The failure of the United States to timely modernize its legacy metallic telecommunications infrastructure built for the analog age of telephone and cable TV to fiber optic technology for the digital age is a pertinent example. Federal, state and local elected representatives uniformly proclaim the need is great with many at the state and local level saying it's the number one topic of constituent contacts. It's a major disconnect between what's needed and what's actually being built, reflecting the loss of America's moxie to think big and act big.

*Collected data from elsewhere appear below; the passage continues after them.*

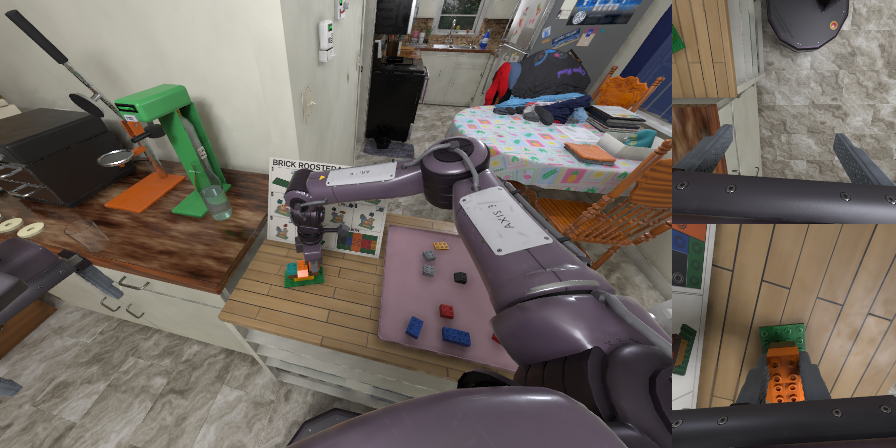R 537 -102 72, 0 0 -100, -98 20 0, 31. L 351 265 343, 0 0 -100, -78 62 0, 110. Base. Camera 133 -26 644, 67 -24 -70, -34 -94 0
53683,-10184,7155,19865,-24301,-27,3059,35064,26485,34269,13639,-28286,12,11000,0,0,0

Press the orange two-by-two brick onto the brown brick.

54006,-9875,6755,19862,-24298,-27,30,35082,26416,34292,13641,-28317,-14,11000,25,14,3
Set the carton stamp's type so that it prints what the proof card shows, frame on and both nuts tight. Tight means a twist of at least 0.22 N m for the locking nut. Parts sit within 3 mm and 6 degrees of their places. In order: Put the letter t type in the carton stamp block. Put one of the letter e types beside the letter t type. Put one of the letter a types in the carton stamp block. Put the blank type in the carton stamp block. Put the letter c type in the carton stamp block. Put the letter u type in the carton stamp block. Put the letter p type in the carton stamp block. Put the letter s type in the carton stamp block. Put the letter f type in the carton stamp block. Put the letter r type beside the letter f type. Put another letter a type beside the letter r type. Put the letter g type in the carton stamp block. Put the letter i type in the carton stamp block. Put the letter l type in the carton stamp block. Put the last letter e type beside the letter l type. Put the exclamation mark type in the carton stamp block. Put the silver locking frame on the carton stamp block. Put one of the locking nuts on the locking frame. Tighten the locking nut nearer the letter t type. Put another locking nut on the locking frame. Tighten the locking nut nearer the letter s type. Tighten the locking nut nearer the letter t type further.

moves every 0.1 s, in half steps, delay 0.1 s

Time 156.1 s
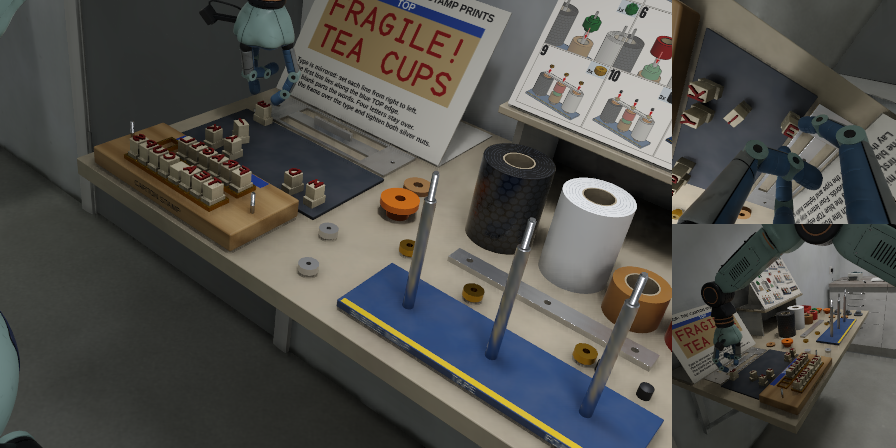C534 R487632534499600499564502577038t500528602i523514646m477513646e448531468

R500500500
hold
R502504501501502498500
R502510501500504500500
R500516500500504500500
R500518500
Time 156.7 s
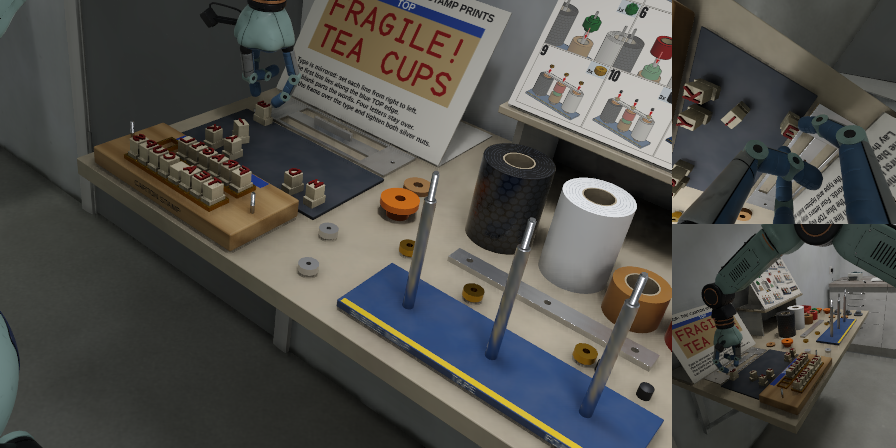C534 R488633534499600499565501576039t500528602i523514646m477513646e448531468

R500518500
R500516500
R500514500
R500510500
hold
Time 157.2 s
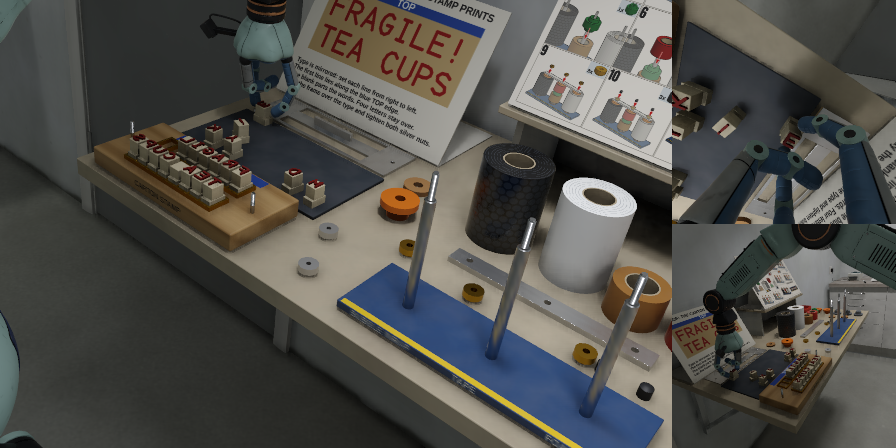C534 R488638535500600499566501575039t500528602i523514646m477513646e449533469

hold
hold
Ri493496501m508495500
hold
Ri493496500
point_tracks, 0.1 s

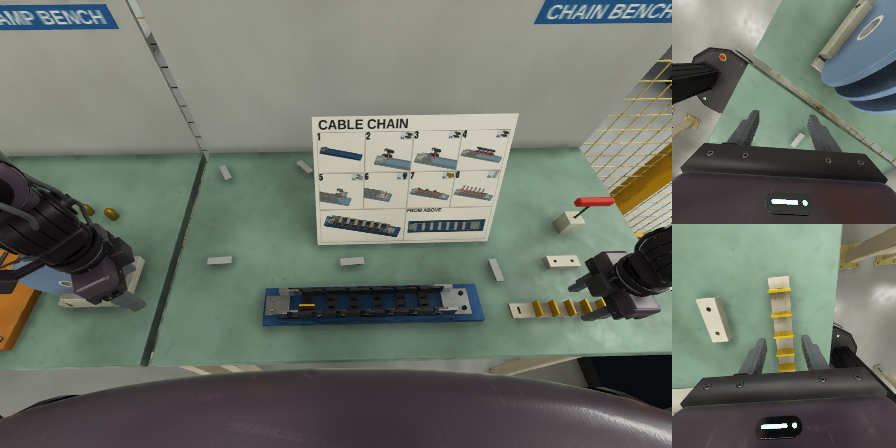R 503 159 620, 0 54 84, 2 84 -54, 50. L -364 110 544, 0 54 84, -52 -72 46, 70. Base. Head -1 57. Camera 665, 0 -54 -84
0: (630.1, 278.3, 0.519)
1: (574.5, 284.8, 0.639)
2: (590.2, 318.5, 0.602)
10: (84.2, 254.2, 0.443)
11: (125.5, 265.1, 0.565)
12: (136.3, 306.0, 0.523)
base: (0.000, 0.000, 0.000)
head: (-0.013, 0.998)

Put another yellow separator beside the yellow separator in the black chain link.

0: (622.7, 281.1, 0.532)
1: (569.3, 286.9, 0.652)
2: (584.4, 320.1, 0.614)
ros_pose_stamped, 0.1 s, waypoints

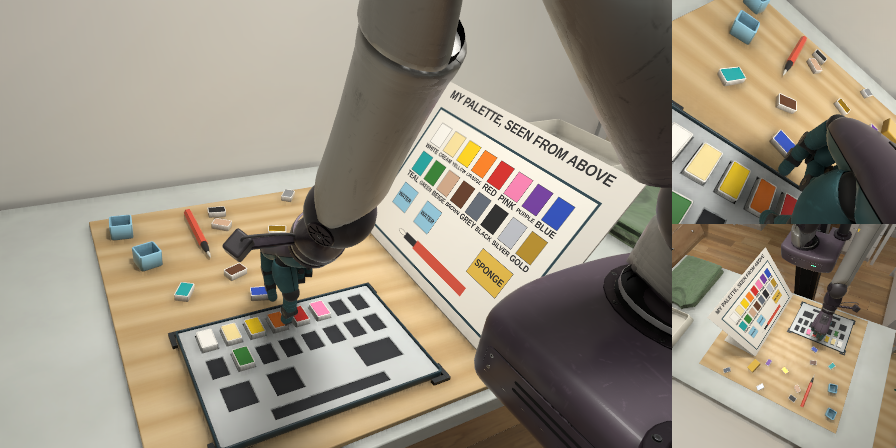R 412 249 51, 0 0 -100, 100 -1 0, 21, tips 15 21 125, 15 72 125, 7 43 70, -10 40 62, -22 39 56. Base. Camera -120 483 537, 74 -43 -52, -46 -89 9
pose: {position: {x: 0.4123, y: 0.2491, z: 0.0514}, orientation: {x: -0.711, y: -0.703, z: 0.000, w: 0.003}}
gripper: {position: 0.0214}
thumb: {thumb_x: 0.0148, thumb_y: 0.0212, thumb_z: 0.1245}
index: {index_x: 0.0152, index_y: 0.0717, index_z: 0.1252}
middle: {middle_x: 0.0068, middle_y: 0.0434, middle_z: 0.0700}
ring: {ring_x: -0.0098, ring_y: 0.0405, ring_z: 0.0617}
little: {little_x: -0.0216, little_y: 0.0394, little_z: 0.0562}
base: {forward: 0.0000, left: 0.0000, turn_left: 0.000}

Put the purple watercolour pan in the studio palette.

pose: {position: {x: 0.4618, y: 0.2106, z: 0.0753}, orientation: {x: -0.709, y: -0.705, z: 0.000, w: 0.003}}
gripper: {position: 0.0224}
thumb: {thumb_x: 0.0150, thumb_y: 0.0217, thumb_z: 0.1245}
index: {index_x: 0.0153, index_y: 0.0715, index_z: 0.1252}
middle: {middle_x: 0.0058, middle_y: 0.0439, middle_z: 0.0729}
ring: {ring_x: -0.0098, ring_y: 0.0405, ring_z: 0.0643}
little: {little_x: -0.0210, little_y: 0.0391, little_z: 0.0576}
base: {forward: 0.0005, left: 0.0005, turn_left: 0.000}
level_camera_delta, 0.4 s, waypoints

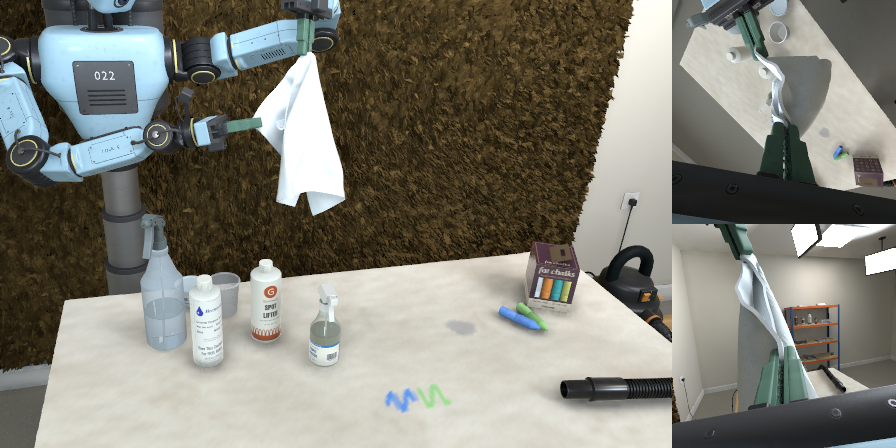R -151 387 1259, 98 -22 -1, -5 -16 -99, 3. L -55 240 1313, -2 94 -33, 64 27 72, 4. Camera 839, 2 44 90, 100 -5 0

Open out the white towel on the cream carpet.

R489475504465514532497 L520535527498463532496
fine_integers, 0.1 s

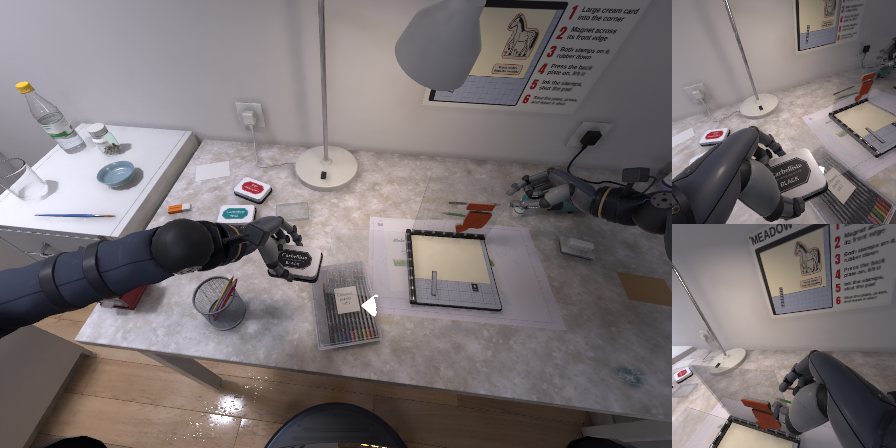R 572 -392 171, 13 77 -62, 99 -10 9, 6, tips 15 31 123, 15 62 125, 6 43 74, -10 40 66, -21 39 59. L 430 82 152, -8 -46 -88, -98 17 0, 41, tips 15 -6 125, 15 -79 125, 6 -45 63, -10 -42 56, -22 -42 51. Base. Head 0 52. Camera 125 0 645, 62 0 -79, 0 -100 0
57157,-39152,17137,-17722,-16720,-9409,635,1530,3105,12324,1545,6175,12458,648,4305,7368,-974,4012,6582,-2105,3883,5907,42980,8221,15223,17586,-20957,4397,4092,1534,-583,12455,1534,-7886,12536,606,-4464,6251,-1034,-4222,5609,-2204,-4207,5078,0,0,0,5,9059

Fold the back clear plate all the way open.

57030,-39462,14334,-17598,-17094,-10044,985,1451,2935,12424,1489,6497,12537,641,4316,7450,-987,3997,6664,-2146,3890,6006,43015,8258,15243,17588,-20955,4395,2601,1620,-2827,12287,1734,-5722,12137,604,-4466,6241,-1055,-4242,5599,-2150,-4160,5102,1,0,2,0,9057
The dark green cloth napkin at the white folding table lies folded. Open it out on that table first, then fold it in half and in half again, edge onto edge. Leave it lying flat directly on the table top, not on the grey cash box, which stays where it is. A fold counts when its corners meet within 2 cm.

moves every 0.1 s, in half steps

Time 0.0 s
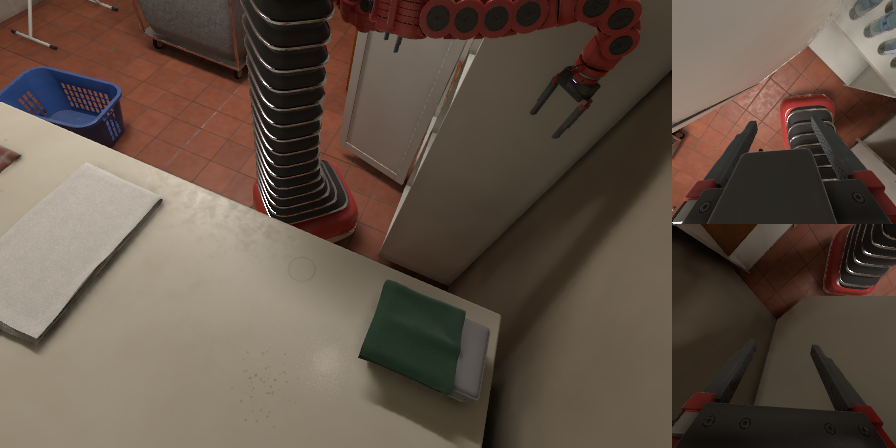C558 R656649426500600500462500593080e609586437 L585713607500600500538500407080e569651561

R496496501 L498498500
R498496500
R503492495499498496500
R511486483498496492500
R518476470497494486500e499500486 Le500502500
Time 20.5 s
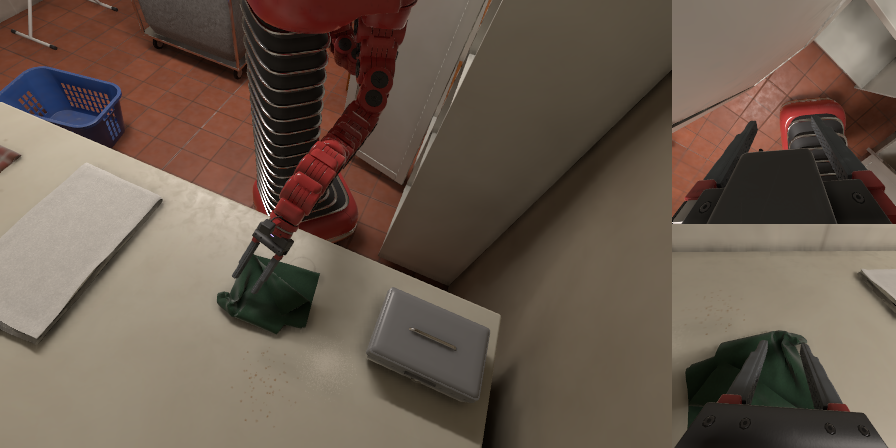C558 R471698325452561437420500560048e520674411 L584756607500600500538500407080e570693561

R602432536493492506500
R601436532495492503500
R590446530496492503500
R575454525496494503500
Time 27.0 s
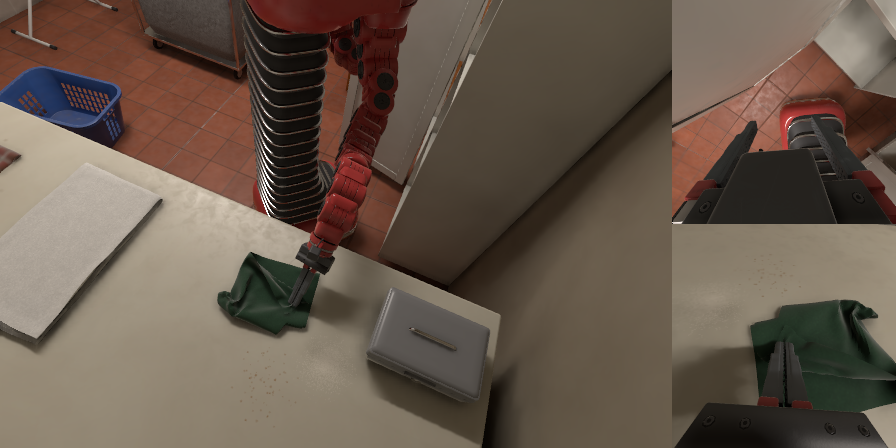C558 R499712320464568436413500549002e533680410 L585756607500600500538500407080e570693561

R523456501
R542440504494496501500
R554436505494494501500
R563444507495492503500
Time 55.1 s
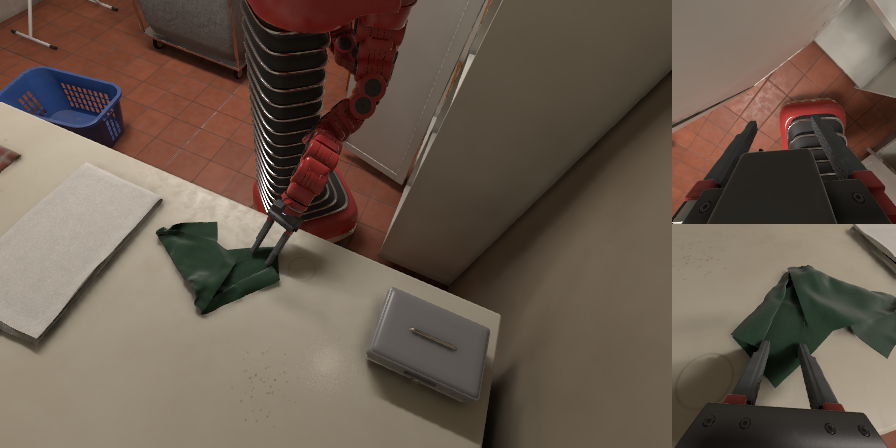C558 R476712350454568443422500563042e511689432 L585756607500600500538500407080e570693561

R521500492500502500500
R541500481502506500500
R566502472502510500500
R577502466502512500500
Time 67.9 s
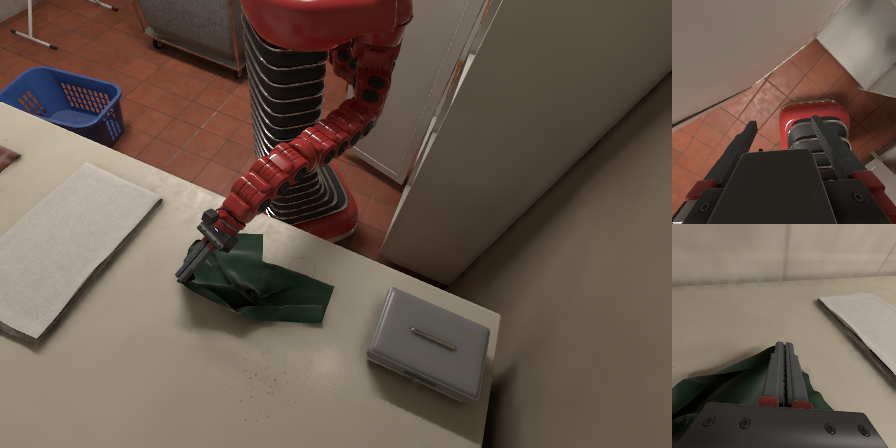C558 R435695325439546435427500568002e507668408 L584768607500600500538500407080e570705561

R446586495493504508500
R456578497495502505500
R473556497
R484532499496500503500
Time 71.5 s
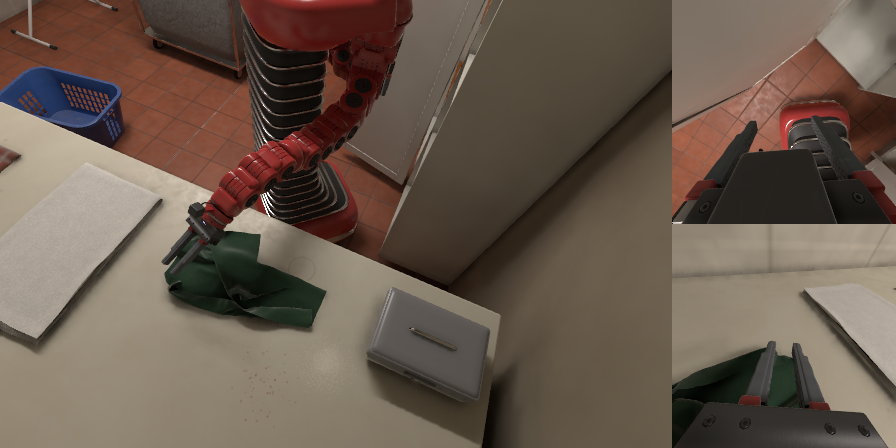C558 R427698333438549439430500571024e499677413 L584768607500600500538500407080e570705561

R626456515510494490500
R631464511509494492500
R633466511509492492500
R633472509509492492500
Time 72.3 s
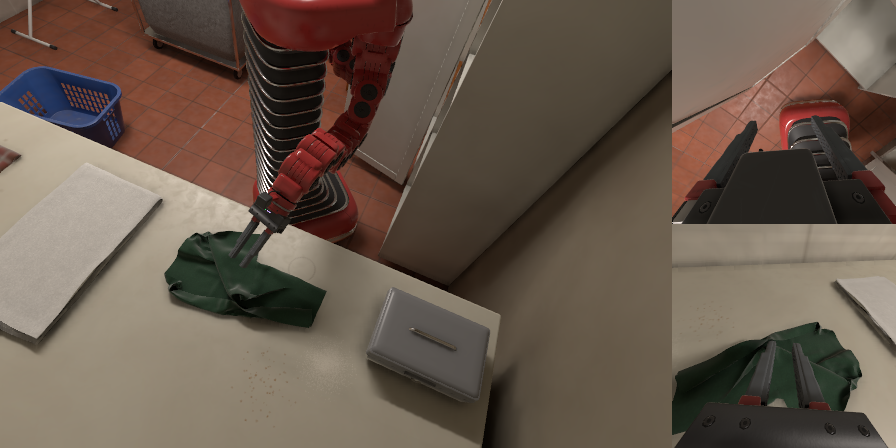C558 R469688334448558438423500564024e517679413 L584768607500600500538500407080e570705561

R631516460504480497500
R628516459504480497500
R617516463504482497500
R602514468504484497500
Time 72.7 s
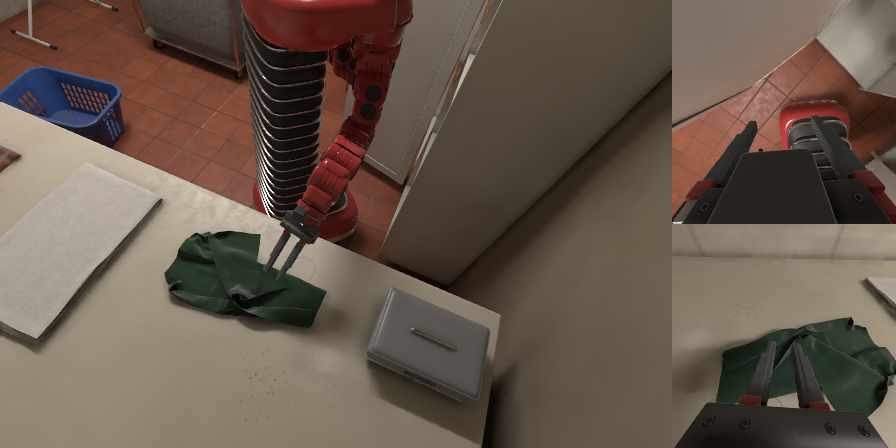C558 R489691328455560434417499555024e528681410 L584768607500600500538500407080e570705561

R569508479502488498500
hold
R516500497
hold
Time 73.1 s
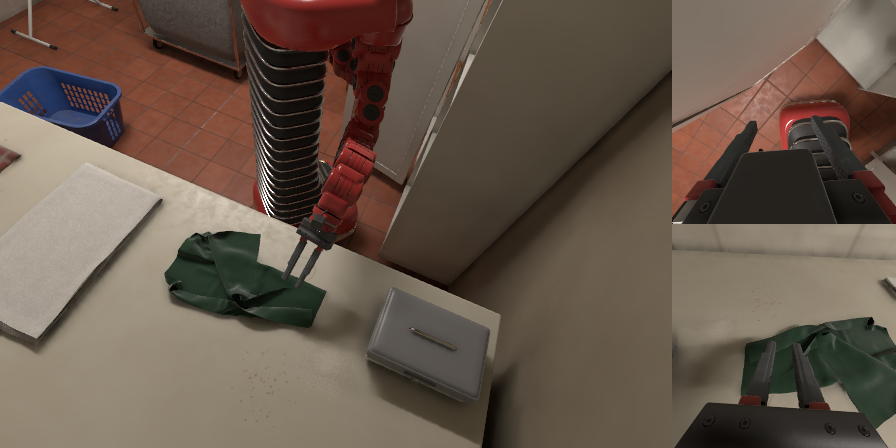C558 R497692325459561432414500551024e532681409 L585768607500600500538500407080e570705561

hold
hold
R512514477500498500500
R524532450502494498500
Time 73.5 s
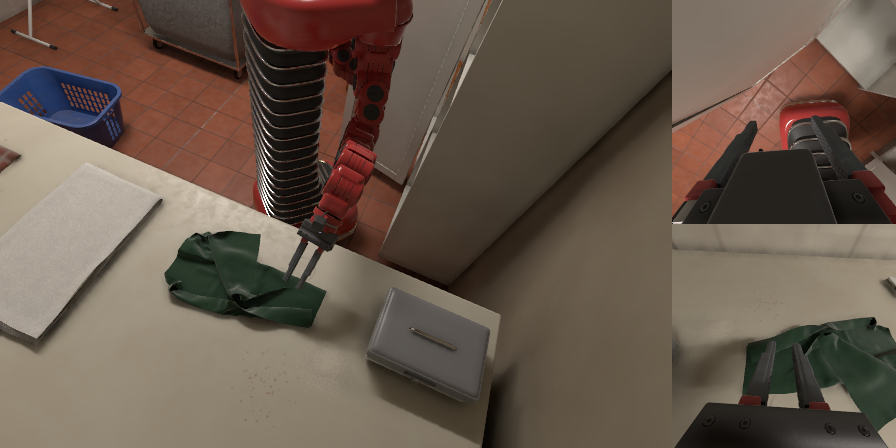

Meanwhile as the phone and cable companies incrementally upgrade their legacy infrastructures in search of high margin luxury "broadband speed" rents instead of bringing fiber to every doorstep as was the case with phone service, the nation is already a generation late and falling further behind where it should be in 2019. Fiber connections should have reached every home, school, business and government building by 2010 at the latest. The title of author Susan Crawford's recently published book Fiber: The Coming Tech Revolution―and Why America Might Miss It points up the tardiness of this vital infrastructure reboot. It's not just a hypothetical. As Crawford's book notes, compared to other nations it already has.

Friday, February 08, 2019

Pennsylvania: Another underfunded, sloganistic statewide universal service initiative

Governor Wolf makes case for statewide broadband to support education - WFMZ: Restore Pennsylvania is an infrastructure initiative funded by the monetization of a severance tax. Restore Pennsylvania would invest $4.5 billion over the next four years in projects throughout the commonwealth. The initiative would address five priority infrastructure areas including high speed internet access, storm preparedness and disaster recovery, downstream manufacturing, business development, and energy infrastructure, demolition, revitalization, and renewal, and transportation capital projects.

States cannot achieve universal advanced telecom service with these kinds of woefully underfunded, sloganistic initiatives. There simply won't be enough money if the pot is shared with other infrastructure needs as it is here. In a state as large as Pennsylvania, it's doubtful there would be enough even if the entire sum was dedicated to telecom infrastructure. This is too big of a job for states to tackle on their own. The federal government must lead.